Or what? You want me to think that you’re either too busy or too important to answer your phone? You think if you don’t answer, I’ll be forced to solve the problem on my own, without your being on record of being involved in a decision that could be the wrong one, and then it would have been your butt that was on the line?
You were competing in a Tough Man Last Man Standing Competition last night (you won), and just don’t have the strength to pick up the phone? You think someone may have used your phone recently, and you have to get some disinfectant before it’s safe to breathe near it again? You want to wait and play back my recorded message on speakerphone so you can point out to all your friends at work what a needy jerk I am?
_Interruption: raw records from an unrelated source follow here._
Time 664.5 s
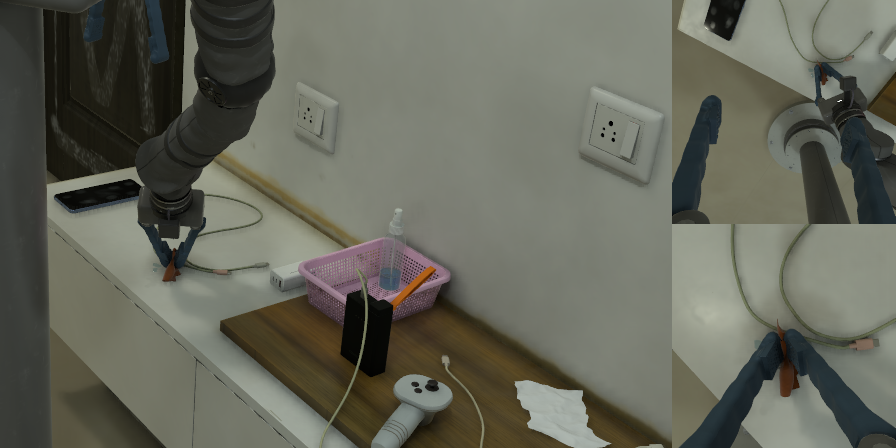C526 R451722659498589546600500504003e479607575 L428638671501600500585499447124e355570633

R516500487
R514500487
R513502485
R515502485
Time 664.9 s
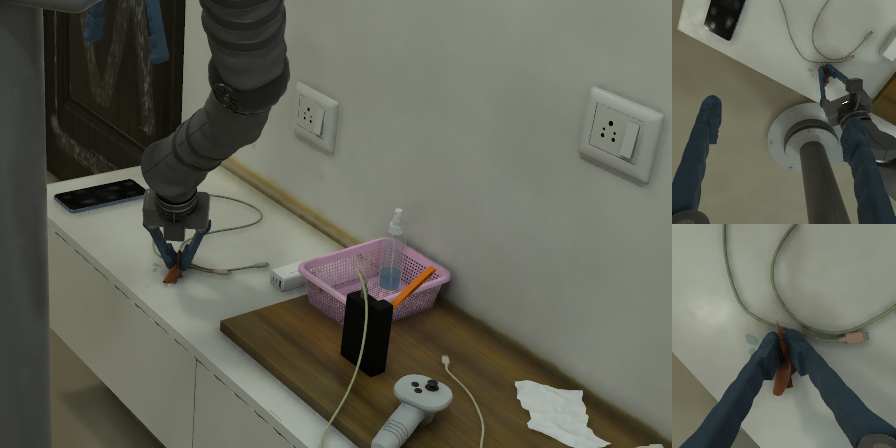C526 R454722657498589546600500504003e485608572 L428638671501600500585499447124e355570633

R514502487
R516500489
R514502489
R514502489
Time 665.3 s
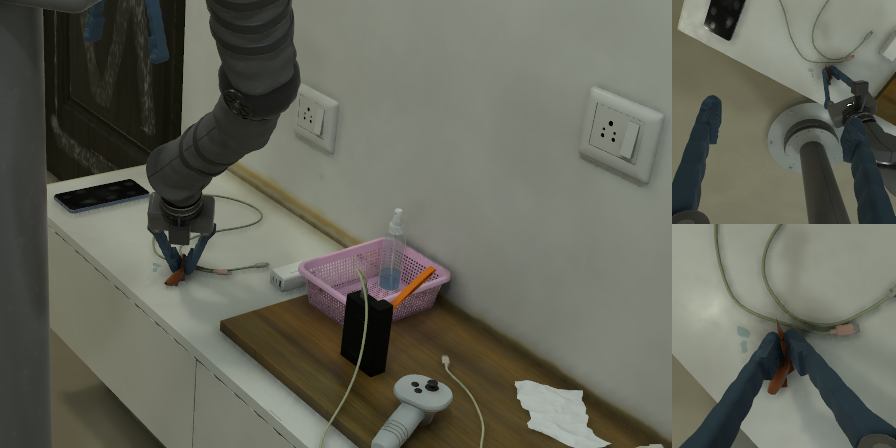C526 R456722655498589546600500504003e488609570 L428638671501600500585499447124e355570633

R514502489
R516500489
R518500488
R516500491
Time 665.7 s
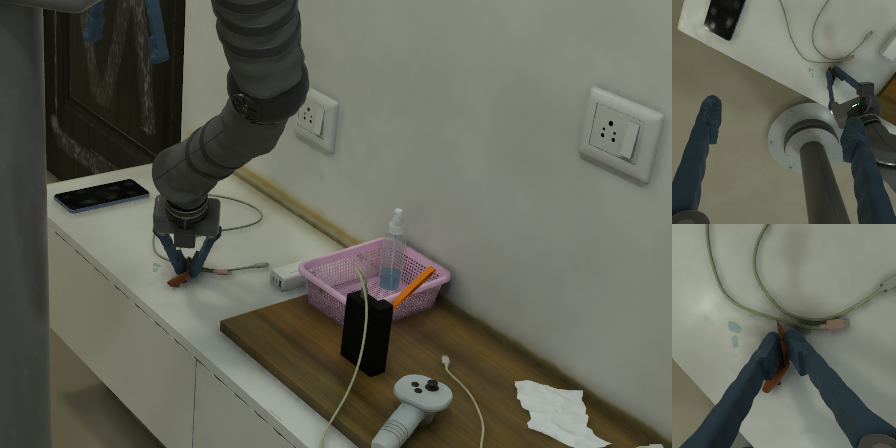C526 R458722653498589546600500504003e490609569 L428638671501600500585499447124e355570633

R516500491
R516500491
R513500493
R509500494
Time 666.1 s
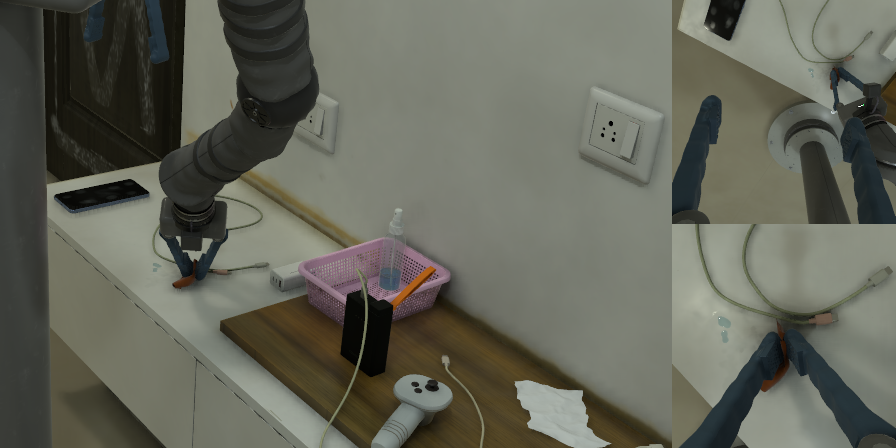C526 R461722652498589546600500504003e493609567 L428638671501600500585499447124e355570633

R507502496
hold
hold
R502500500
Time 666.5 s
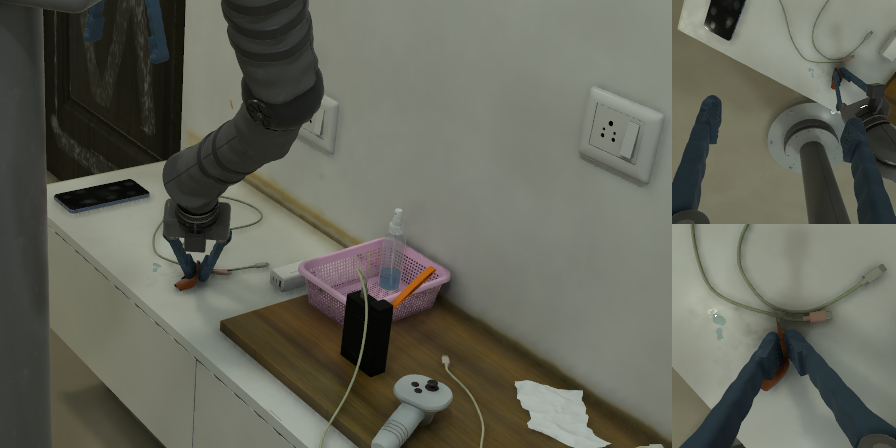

For whatever reason (the ones above being, to me, the only legitimate ones), more and more people choose not to answer the phone. Ever. With an initial screening from the gatekeeper, and with the possibility of your having Caller ID, you pretty much know who’s calling. So, I obviously didn’t pass muster for First Response. Now, here, I’m just talking about at work. At home, you’re free to do whatever you want, or whatever your spouse lets you think you want.
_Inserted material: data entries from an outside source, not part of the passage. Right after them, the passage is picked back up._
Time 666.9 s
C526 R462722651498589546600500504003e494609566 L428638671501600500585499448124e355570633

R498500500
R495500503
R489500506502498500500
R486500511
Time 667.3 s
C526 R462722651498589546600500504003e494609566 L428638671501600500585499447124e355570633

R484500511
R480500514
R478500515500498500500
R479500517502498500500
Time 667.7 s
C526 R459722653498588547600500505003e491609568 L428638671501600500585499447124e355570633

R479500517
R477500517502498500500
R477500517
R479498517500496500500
What else am I not talking about? Wow, the possibilities are endless. But specifically I’m not talking about subject matter that has been gone over and over and over again. Namely, trying to get satisfaction in talking to a real person, even the wrong one, when calling a large company, after being escorted on a round of “Let’s Play Pavlovian Prompts,” where you take wild stabs at which option comes closest to the one you want, then having guessed wrong, making a desperate stab at the number you think will bring you back to the previous menu because that would be better than just reaching a point where you hear a dial tone and realize you have to start all over. When you get that dial tone, doesn’t it remind you of the flatline you see on your favorite hospital show (don’t name it–they’re interchangeable) when the little girl checks out, just when the Resident with the stuffed animal was celebrating her coming out of little girl surgery).
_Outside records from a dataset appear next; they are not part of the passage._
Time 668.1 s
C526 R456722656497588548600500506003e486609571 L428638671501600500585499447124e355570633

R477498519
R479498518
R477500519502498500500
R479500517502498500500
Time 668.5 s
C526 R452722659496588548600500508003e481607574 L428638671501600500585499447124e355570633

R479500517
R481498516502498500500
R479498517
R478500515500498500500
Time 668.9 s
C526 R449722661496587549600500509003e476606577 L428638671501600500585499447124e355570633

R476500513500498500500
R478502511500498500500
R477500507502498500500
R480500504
No, I’m talking about talking (or essentially, not talking) to someone I know. He or she may even have initiated the call or email. I always respond within 24 hours, and usually a lot quicker.
But the person who asked for me to contact him, usually with a sense of urgency, now unfortunately seems to have passed away.
Rather than call the morgue (and with today’s HIPPA regulations, they probably wouldn’t be able to release that information), what can you do to get a straight answer around here, anyway?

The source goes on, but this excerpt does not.